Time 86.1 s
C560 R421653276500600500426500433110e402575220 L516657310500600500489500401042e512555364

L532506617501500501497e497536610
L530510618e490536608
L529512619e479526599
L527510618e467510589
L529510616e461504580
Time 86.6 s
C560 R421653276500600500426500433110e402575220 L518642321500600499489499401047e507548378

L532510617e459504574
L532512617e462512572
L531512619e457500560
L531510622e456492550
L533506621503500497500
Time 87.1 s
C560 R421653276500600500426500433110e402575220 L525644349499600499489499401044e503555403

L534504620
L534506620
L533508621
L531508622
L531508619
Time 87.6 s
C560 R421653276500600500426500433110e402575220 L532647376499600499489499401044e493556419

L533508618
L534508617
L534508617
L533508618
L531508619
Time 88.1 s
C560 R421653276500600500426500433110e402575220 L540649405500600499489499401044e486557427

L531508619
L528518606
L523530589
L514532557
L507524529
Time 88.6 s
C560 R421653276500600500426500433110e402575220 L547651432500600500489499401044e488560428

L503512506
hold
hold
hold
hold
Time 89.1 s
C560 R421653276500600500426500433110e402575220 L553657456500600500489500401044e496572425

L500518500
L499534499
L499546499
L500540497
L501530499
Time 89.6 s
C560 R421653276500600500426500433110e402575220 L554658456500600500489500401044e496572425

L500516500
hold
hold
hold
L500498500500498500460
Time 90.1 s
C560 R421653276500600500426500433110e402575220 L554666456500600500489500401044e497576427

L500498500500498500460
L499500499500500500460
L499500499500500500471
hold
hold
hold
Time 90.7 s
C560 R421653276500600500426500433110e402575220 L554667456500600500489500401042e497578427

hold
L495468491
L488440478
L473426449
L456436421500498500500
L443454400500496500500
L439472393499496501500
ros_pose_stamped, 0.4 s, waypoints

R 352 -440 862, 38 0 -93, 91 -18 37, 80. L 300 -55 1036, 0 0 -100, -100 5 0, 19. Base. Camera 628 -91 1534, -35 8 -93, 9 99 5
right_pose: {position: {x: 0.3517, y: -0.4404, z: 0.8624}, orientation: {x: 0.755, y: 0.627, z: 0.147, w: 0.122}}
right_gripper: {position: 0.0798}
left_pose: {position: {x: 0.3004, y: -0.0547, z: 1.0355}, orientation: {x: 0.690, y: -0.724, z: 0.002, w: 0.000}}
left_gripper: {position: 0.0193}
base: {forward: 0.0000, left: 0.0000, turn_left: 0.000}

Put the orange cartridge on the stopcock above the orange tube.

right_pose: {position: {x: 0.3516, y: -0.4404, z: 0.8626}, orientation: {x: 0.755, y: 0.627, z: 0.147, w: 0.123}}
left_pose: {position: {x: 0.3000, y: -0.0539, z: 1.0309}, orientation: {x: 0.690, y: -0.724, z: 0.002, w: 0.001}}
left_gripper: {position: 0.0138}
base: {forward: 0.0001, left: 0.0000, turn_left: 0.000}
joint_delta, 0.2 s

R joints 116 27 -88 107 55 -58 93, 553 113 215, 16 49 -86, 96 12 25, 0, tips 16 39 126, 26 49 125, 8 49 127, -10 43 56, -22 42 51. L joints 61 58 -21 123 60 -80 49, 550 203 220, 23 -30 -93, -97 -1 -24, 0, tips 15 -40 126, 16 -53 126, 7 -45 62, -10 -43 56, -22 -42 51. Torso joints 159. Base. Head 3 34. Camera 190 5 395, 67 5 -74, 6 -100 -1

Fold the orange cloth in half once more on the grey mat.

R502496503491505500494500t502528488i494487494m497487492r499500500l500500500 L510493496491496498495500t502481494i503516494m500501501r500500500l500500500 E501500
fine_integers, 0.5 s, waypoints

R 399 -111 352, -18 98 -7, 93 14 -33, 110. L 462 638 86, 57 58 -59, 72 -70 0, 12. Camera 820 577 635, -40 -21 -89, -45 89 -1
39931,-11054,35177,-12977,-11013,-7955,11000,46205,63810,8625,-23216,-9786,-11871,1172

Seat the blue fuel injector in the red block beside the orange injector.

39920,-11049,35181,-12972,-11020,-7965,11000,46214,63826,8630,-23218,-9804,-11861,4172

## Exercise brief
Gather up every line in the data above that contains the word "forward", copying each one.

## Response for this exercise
base: {forward: 0.0000, left: 0.0000, turn_left: 0.000}
base: {forward: 0.0001, left: 0.0000, turn_left: 0.000}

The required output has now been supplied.